Para entonces, apenas quedaba una tumba que no hubiera sido abandonada por su ocupante. El sendero que había recorrido estaba atestado ahora, con tantas siluetas tambaleándose en su dirección que acabó deteniéndose; no podría alcanzar la salida, pensó cada vez más horrorizada, no con tantos cadáveres interceptándola. El roce de unos dedos en su hombro le arrancó un nuevo alarido y Zafirah regresó sobre sus pasos, abriéndose camino entre los gules como un animal enloquecido, para ascender hacia los mausoleos.
Sabía que era cuestión de tiempo que la siguieran hasta allí, pero tenía la mente tan embotada por el pánico que apenas era capaz de razonar. Un único pensamiento acudía sin parar a ella, relacionado con lo que le había oído decir al Alacrán: ninguno de esos seres podía haber cobrado vida por sí mismo. Alguien tenía que haberlos despertado, esa mujer a la que su madre se había referido como «la resurrectora» y a la que decía conocer.
«Esto era lo que mi tío tenía en mente desde el primer momento. El ataque al templo de Armeda solo era una distracción… Quería hundir a Marjannah desde dentro acabando con todas nosotras». Cuando las primeras manos asomaron por el borde de la plataforma, Zafirah se encaramó a toda prisa sobre una sepultura que por fortuna parecía seguir intacta; quizás los sultanes llevaban tantos años muertos que sus cuerpos no servían de nada. La lámpara continuaba agitándose en su mano y fue el tremolar de su llama lo que hizo que la niña, encogida sobre sí misma encima de la lápida, se la quedara mirando.
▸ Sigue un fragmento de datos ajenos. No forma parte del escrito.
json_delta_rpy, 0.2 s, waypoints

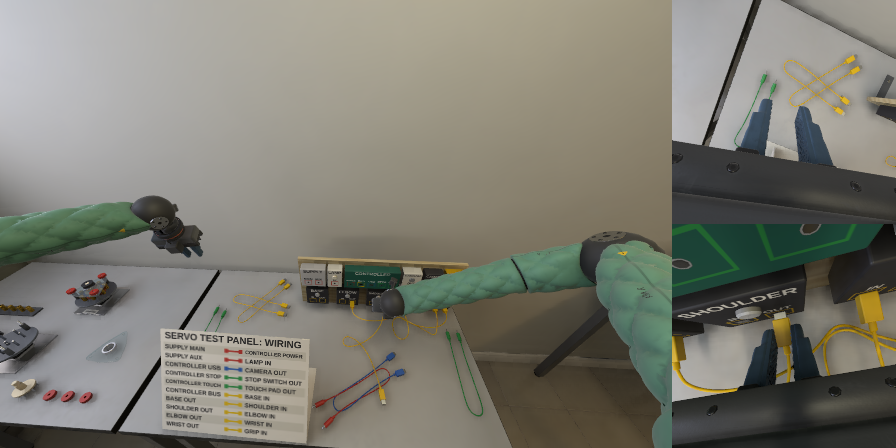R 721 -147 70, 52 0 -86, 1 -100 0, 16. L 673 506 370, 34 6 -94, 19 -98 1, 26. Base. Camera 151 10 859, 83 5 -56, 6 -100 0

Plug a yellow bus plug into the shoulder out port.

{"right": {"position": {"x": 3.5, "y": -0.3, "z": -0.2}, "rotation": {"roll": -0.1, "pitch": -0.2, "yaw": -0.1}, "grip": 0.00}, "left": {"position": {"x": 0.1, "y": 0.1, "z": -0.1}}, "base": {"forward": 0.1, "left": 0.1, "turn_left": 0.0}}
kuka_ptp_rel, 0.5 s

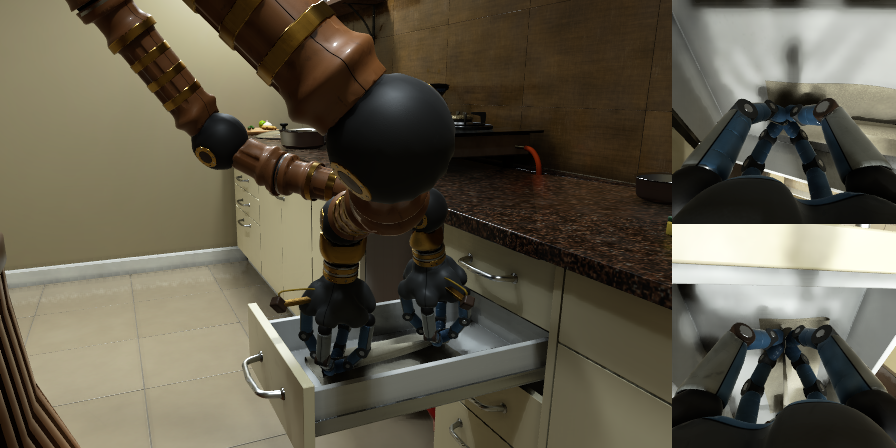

Su madre había usado el fuego para deshacerse de la gula del bazar. Pero tenía una espada envuelta en llamas, dos demiurgas a su lado… y Zafirah no tenía nada más: solo aquel miedo que le estrechaba la garganta como la soga de un ahorcado y un pabilo tan diminuto que apenas bastaba para alumbrarla a ella. «Esto es el final, entonces. Mi final».
Como si volviera a estar en la biblioteca, lo que había leído en el bestiario regresó también a su memoria: «Cuando un gul devora a un cadáver, lo convierte a su vez en un muerto en vida». Zafirah no habría sabido decir cuándo había empezado a llorar ni tampoco si se debía al miedo o a la revelación que acababa de asaltarla. «No —fue lo único que pudo pensar mientras los gules, trepando unos sobre otros, lograban ascender también al mausoleo—. No, eso no va a suceder. A mí no me van a usar como a los demás».
Cuando levantó la mano con la que sostenía la lámpara, el aceite que derramó sobre su cabeza quemaba tanto que no pudo contener un gemido. «Nadie ha conseguido hacerlo, nadie me ha controlado y no va a empezar a ocurrir ahora. Si este tiene que ser mi final, haré que lo sea de verdad, porque yo lo he querido así».
Y cerrando los ojos a la noche y sus horrores, soltó la lámpara en su regazo y permitió que el fuego la convirtiera en una antorcha, más libre en sus últimos segundos de lo que recordaba haberse sentido en su vida y más orgullosa de sí misma que todas las generaciones de sultanes Sairahr juntas.